Is the disability sufficient to disable the man from the performance of military duty? This is an important question, not easily decided. In a great variety of injuries, and in some obscure forms of disease especially, the determination cannot be made with certainty, because there are so many circumstances, whose precise importance cannot be estimated, influencing the result. These circumstances are the seat and character of the lesion, the degree in which the disability really exists, and the extent to which it is increased by the voluntary efforts of the patient. In many instances there may be no difficulty whatever.
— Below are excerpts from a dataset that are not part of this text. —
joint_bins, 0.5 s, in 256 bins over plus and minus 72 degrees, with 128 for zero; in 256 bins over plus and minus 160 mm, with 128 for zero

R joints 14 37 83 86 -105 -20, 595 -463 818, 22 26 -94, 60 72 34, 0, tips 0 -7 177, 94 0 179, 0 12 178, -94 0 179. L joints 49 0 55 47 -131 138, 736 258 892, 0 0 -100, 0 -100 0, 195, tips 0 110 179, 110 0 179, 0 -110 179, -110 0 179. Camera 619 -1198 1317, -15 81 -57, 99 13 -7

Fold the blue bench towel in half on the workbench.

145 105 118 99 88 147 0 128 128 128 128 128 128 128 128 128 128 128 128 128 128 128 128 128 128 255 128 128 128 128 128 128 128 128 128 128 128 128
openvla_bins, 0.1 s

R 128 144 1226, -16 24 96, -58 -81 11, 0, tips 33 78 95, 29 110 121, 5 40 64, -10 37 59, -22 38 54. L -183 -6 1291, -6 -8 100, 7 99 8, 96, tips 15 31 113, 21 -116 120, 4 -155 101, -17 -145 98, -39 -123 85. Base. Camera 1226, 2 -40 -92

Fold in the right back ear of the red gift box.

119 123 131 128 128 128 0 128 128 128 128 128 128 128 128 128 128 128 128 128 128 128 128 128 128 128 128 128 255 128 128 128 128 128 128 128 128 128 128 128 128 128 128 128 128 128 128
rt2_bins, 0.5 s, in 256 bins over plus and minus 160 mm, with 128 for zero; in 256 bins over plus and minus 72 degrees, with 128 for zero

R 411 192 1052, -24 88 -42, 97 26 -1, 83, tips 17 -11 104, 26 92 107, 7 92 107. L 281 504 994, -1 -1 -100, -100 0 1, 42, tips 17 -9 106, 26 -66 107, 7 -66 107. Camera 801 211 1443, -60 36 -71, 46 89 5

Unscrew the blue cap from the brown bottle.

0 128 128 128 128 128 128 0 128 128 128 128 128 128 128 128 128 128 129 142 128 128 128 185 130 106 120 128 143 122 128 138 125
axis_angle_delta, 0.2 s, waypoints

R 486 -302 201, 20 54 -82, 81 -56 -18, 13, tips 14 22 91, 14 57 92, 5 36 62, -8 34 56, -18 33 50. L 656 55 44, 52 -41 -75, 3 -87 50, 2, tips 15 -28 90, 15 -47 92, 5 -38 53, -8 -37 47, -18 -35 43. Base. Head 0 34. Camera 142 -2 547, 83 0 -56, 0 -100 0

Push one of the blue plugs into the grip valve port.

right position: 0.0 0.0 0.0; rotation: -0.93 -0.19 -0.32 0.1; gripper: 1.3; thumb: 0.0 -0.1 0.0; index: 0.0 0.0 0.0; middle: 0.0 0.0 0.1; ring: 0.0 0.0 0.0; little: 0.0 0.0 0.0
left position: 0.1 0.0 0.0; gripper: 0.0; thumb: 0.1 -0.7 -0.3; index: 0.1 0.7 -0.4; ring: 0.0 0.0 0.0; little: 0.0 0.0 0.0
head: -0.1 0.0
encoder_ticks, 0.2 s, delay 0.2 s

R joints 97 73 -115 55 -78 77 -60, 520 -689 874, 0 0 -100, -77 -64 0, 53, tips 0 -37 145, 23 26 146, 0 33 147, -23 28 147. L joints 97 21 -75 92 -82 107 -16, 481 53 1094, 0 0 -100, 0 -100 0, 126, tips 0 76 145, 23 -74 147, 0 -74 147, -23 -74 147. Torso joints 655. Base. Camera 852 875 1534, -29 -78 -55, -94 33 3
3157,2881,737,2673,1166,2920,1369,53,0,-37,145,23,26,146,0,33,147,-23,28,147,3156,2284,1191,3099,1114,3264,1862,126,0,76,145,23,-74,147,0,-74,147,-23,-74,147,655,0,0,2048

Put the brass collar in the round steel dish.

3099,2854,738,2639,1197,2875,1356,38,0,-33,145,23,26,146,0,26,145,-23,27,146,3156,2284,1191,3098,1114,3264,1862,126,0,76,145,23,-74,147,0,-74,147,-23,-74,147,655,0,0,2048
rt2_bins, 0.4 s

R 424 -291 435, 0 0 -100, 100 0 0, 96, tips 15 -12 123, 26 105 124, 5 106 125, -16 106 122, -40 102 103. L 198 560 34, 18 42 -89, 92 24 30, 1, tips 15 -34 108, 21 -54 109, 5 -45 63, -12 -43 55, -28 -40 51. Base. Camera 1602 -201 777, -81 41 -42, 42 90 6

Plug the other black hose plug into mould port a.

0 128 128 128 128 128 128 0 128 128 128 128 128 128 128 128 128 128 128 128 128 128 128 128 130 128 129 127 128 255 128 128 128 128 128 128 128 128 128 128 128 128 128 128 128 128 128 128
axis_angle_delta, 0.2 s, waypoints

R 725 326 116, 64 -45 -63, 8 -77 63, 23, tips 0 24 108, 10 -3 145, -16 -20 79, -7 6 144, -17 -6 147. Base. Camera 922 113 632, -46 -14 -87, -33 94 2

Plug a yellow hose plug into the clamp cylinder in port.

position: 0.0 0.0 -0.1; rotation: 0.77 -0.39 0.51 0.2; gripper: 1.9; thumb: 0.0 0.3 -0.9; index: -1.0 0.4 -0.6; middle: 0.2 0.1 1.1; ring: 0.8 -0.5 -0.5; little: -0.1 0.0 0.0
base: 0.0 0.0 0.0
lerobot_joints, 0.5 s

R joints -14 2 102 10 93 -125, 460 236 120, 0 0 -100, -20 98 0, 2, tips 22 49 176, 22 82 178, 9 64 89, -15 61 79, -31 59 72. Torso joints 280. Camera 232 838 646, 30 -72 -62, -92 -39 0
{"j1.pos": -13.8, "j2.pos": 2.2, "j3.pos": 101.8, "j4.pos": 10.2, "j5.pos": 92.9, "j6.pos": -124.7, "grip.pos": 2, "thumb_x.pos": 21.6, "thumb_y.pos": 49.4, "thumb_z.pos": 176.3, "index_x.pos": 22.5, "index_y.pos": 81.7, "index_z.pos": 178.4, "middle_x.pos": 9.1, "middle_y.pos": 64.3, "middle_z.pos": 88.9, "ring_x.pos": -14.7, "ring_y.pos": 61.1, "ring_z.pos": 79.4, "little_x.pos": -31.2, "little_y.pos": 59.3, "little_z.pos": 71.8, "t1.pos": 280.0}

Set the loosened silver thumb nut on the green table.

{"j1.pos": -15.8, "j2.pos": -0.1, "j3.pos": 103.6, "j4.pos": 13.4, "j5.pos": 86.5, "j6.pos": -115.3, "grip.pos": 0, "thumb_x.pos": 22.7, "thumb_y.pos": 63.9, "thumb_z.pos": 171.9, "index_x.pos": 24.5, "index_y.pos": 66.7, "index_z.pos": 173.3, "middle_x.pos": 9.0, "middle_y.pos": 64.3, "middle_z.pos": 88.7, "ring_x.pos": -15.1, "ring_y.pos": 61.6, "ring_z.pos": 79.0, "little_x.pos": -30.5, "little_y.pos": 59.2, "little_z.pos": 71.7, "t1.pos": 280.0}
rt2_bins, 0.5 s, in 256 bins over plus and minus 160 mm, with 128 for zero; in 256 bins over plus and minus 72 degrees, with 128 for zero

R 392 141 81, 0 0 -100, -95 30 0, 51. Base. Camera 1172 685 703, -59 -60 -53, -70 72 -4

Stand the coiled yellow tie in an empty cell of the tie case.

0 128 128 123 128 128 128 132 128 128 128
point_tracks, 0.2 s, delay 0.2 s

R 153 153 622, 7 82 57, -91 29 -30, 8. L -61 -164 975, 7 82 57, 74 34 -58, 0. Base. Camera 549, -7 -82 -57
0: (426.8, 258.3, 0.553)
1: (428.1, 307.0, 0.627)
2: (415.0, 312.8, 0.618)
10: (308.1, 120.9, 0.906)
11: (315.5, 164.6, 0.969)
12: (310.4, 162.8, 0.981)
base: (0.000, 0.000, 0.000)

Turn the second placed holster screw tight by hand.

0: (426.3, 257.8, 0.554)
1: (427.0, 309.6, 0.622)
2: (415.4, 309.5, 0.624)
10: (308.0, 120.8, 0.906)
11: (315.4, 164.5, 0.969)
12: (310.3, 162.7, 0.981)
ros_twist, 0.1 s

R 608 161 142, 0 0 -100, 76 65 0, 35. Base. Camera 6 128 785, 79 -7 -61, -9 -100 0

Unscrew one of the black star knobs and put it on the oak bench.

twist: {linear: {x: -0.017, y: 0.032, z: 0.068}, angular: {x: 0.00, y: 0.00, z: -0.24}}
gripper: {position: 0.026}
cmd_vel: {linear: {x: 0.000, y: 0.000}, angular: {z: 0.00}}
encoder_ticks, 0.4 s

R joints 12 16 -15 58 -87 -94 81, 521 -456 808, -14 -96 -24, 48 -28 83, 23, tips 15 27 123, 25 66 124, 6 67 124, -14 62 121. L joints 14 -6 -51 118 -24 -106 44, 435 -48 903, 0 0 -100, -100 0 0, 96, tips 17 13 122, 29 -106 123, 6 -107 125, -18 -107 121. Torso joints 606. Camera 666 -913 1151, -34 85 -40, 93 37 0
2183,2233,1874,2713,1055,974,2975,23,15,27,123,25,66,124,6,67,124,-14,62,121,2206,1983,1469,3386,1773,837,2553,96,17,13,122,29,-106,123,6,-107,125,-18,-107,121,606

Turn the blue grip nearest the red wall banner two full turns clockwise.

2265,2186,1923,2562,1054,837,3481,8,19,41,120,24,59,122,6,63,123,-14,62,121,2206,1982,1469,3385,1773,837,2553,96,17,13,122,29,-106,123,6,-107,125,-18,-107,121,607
The disease may be so well pronounced or so far advanced, and the wound or injury may be followed by such evident imperfections, deformity, or loss of function, as in either case

to admit of no reasonable doubt of the soldier's unfitness for military service. A disability completely disabling is more easily recognized than unfitness for field-service merely. In examining men for admission into the Invalid Corps, unfitness for field-service, and capability of performing the duty required of the Invalid Corps, are the questions to be determined. Previous to the organization of this corps, men unfit for field-service were almost inva riably discharged.

CHAPTER II.

INVALID CORPS.

PARAGRAPH 10 of General Orders No. 36 of 1862, from the War Department, authorized the "chief medical officer in each city" (medical director) "to employ, as cooks, nurses, and attendants, any convalescent, wounded, or feeble men who can perform such duties, instead of giving them discharges;" but this regulation, from causes which it is not necessary at this time to relate, proved to be inapplicable, and was practically ignored. By General Orders 69 of 1863, from the War Department, General Orders 36 of the previous year was modified as follows:

"At every U. S. general hospital, the feeble and wounded men unfit for field-duty, but not entirely disabled, instead of being discharged, will be organized and mustered in detachments under the charge of the officers acting as military commanders, who will assign men to them from time to time, on the reports of the surgeons in charge of hospitals. From these

invalid detachments the military commanders will make details for provost, hospital, and other necessary guards, for clerks, hospital attendants, nurses, cooks, and other extra-duty men.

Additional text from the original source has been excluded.